Is this a problem for Karnataka?

Yes, this has implications for the state, which has used the RAT for about 25% of its testing in the last 14 days. On November 29 and 30, RAT was used in 47% and 30% of the tests, respectively.

Has this not been seen before?

According to scientific literature, spike protein mutations have been noted in other variants — notably the Alpha, which have also served to deliver false-negative results from the kits. Dr Experts, however, note that this is not generally a problem because RT-PCR tests have at least two primers designed to examine two different genes and the second primer can detect the virus and deliver a positive result. However, he added that even a failure to detect the S-gene, a phenomenon known as the Spike Gene Target Failure (SGTF), could be advantageous. 

Advantageous, how?

The SGTF can actually serve as a proxy to allow us to screen for specific variants. For example, the World Health Organisation (WHO) said that test kits such as Thermo Fisher’s TaqPath Assay, which has three different primers targeting three different genes (N, S and E), can be used as a marker for Omicron. This is because if this test does not detect the S-gene but nevertheless provides a positive result through the detection of the N or the E genes, this means that the infected person was likely affected by the Omicron.
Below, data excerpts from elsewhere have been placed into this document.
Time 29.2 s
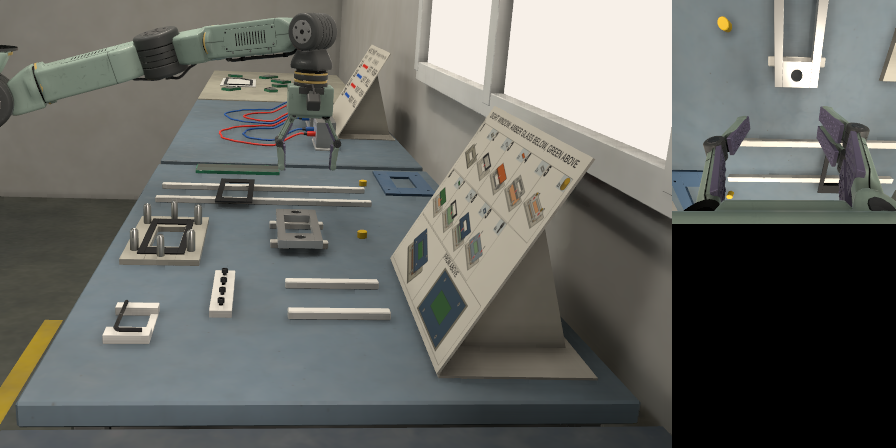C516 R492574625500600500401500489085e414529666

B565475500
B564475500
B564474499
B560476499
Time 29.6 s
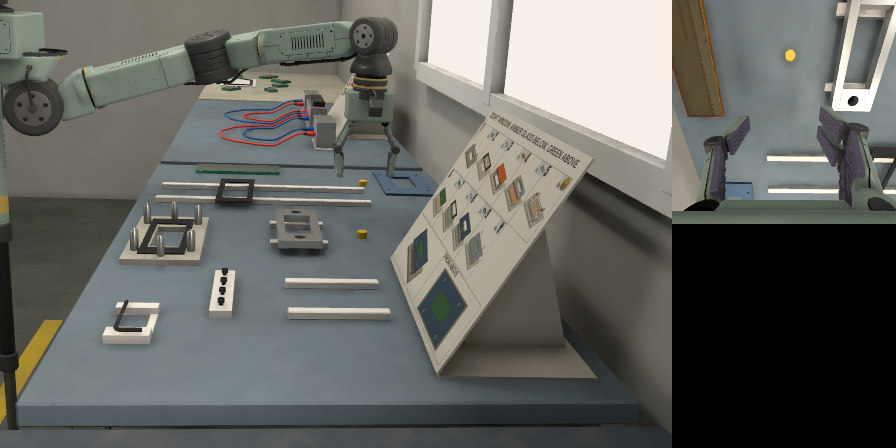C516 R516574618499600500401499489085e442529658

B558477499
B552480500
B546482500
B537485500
By the same logic, RT-PCR kits which do not use a primer for the S-gene will not be useful for screening. 

Is this enough of a confirmation?

No, confirmation must ultimately be made through genome sequencing, but a positive result of Omicron from RT-PCR serves as an advanced warning.

How sure are we of all this?

Dr Wankhede points out that further clarity on the effectiveness of test kits can only happen after actual S-genes from the virus are studied.